From 6345f0824d23dbe31f99b505390d7a99a0f81e19 Mon Sep 17 00:00:00 2001
From: Joseph Moore <moore.joseph002@gmail.com>
Date: Wed, 18 Dec 2024 11:21:25 +0000
Subject: [PATCH 35/38] Responded to PR comments. Cleaned up a lot of helper
 functions and fixed a few metadata issues

---
 .../simeng/arch/aarch64/helpers/neon.hh       | 29 ++++++
 .../simeng/arch/aarch64/helpers/sve.hh        | 88 ++++++------------
 src/lib/arch/aarch64/Instruction_execute.cc   | 17 ++--
 test/regression/aarch64/instructions/load.cc  | 27 +-----
 test/regression/aarch64/instructions/neon.cc  | 91 ++++++++++++++++++
 test/regression/aarch64/instructions/sve.cc   | 92 +------------------
 6 files changed, 160 insertions(+), 184 deletions(-)

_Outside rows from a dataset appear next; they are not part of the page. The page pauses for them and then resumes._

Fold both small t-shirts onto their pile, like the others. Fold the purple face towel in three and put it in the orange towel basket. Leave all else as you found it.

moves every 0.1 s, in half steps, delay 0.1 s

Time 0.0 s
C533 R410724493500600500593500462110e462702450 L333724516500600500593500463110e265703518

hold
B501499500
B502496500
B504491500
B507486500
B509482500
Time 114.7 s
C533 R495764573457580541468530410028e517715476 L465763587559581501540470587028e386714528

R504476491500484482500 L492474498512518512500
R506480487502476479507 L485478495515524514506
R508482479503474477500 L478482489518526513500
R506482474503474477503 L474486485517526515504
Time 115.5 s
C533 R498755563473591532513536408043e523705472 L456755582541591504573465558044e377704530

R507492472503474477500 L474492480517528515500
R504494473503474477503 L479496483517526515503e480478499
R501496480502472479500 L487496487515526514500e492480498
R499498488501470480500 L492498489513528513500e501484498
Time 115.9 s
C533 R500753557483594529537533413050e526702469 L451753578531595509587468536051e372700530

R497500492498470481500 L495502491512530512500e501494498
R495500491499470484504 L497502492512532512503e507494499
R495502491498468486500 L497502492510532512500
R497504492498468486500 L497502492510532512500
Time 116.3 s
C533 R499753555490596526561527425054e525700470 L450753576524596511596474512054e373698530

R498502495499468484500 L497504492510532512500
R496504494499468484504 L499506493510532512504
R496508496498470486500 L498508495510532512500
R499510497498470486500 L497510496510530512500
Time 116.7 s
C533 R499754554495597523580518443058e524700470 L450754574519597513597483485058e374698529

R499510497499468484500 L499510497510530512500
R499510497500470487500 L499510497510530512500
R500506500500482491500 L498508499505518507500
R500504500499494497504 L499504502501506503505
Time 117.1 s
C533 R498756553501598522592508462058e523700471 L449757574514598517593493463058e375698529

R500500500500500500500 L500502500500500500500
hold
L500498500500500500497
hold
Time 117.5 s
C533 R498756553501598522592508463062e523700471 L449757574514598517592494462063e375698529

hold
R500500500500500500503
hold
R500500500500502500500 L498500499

diff --git a/src/include/simeng/arch/aarch64/helpers/neon.hh b/src/include/simeng/arch/aarch64/helpers/neon.hh
index c2626b7e91..98c1648d6b 100644
--- a/src/include/simeng/arch/aarch64/helpers/neon.hh
+++ b/src/include/simeng/arch/aarch64/helpers/neon.hh
@@ -558,6 +558,35 @@ RegisterValue vecLogicOp_3vecs(srcValContainer& sourceValues,
   return {out, 256};
 }
 
+/** Helper function for NEON instructions with the format `uaddlv zd, zn.T`.
+ * T represents the type of the destination register (e.g. for h0, T =
+ * uint32_t).
+ * U represents the type of the sourceValues[0] (e.g. for v0.8b, U =
+ * uint8_t)
+ * Returns correctly formatted RegisterValue. */
+template <typename T, typename U, int I>
+RegisterValue vecAddlv(srcValContainer& sourceValues) {
+  const U* n = sourceValues[0].getAsVector<U>();
+  T out = 0;
+  for (int i = 0; i < I; i++) {
+    out += n[i];
+  }
+  return {out, 256};
+}
+
+/** Helper function for NEON instructions with the format `umaxv Vd, Vn.T`.
+ * T represents the type of sourceValues (e.g. for vn.s, T = uint32_t).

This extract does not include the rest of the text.